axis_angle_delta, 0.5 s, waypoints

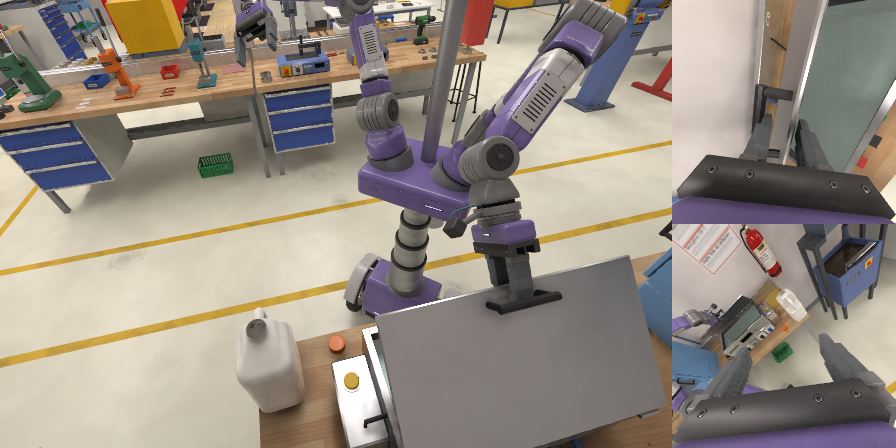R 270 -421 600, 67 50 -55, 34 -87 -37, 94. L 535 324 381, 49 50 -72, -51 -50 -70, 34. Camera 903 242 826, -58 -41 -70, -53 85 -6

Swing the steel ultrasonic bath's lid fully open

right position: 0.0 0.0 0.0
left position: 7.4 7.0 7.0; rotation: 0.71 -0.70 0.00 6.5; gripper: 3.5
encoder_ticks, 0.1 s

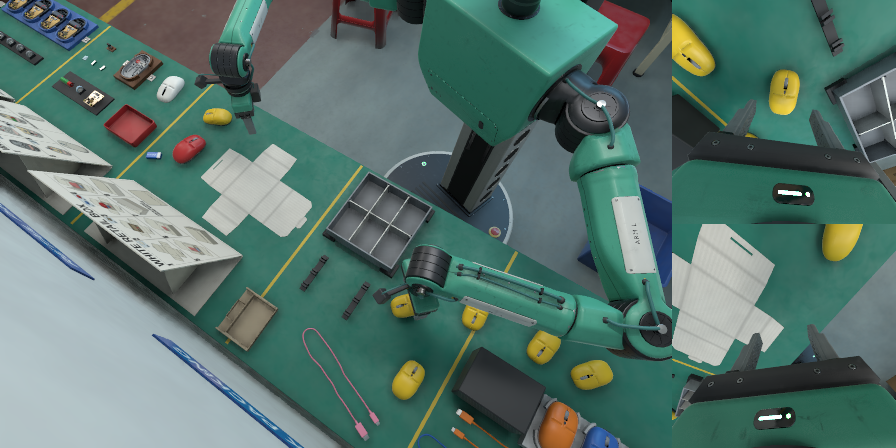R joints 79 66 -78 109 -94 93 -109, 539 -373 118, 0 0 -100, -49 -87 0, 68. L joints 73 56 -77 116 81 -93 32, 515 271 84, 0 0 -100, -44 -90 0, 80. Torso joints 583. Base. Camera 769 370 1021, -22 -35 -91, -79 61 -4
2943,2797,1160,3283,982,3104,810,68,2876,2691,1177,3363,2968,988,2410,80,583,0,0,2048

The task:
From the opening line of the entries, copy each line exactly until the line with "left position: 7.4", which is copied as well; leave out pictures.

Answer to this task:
axis_angle_delta, 0.5 s, waypoints

R 270 -421 600, 67 50 -55, 34 -87 -37, 94. L 535 324 381, 49 50 -72, -51 -50 -70, 34. Camera 903 242 826, -58 -41 -70, -53 85 -6

Swing the steel ultrasonic bath's lid fully open

right position: 0.0 0.0 0.0
left position: 7.4 7.0 7.0; rotation: 0.71 -0.70 0.00 6.5; gripper: 3.5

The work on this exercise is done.